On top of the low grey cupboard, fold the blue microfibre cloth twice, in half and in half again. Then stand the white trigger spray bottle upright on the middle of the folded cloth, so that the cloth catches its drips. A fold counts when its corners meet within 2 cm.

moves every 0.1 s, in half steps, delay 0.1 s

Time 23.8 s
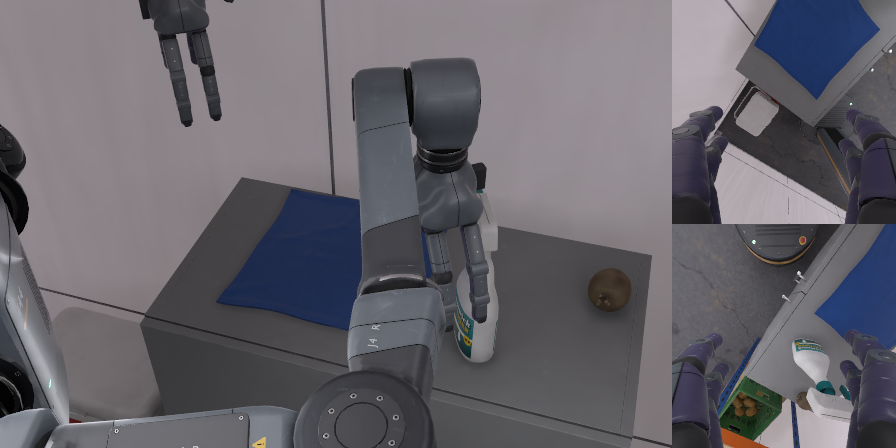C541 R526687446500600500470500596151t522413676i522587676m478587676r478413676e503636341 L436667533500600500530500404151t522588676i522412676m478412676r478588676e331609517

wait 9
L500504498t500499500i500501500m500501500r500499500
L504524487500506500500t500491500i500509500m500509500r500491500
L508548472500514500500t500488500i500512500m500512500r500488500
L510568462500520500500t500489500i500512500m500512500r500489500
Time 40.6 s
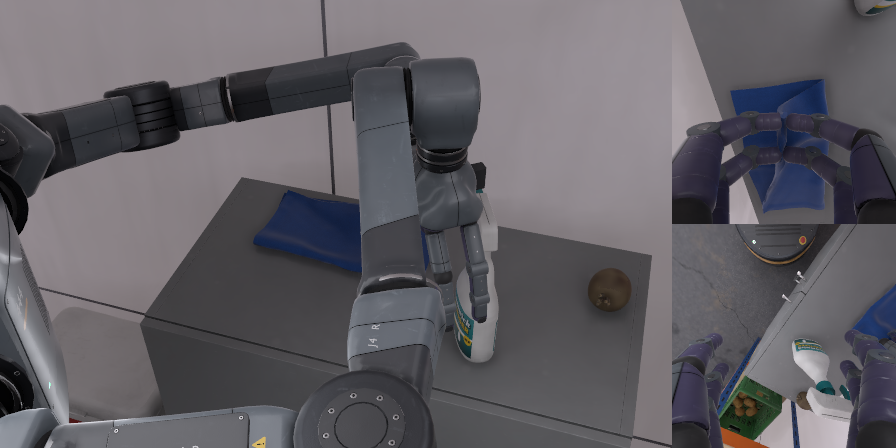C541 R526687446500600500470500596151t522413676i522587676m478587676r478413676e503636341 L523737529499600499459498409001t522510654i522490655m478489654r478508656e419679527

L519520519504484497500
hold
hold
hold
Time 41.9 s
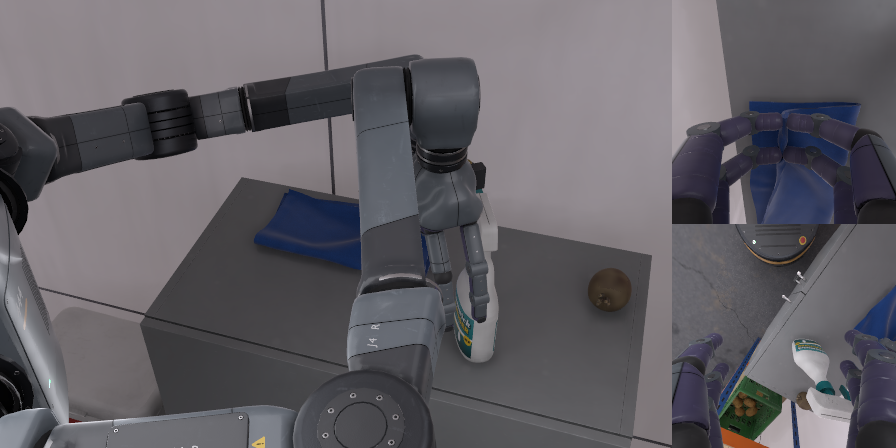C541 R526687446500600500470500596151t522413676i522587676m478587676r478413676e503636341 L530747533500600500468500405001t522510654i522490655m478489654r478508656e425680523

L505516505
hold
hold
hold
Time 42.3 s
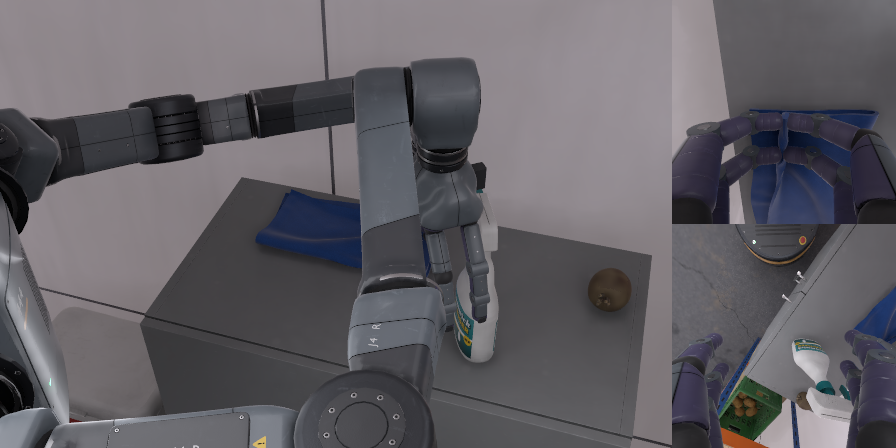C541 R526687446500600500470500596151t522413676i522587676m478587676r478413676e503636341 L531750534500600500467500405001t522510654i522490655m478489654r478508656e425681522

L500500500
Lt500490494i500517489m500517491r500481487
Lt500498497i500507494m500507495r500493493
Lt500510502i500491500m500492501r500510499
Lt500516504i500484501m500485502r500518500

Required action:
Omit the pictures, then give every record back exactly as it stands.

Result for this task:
On top of the low grey cupboard, fold the blue microfibre cloth twice, in half and in half again. Then stand the white trigger spray bottle upright on the middle of the folded cloth, so that the cloth catches its drips. A fold counts when its corners meet within 2 cm.

moves every 0.1 s, in half steps, delay 0.1 s

Time 23.8 s
C541 R526687446500600500470500596151t522413676i522587676m478587676r478413676e503636341 L436667533500600500530500404151t522588676i522412676m478412676r478588676e331609517

wait 9
L500504498t500499500i500501500m500501500r500499500
L504524487500506500500t500491500i500509500m500509500r500491500
L508548472500514500500t500488500i500512500m500512500r500488500
L510568462500520500500t500489500i500512500m500512500r500489500
Time 40.6 s
C541 R526687446500600500470500596151t522413676i522587676m478587676r478413676e503636341 L523737529499600499459498409001t522510654i522490655m478489654r478508656e419679527

L519520519504484497500
hold
hold
hold
Time 41.9 s
C541 R526687446500600500470500596151t522413676i522587676m478587676r478413676e503636341 L530747533500600500468500405001t522510654i522490655m478489654r478508656e425680523

L505516505
hold
hold
hold
Time 42.3 s
C541 R526687446500600500470500596151t522413676i522587676m478587676r478413676e503636341 L531750534500600500467500405001t522510654i522490655m478489654r478508656e425681522

L500500500
Lt500490494i500517489m500517491r500481487
Lt500498497i500507494m500507495r500493493
Lt500510502i500491500m500492501r500510499
Lt500516504i500484501m500485502r500518500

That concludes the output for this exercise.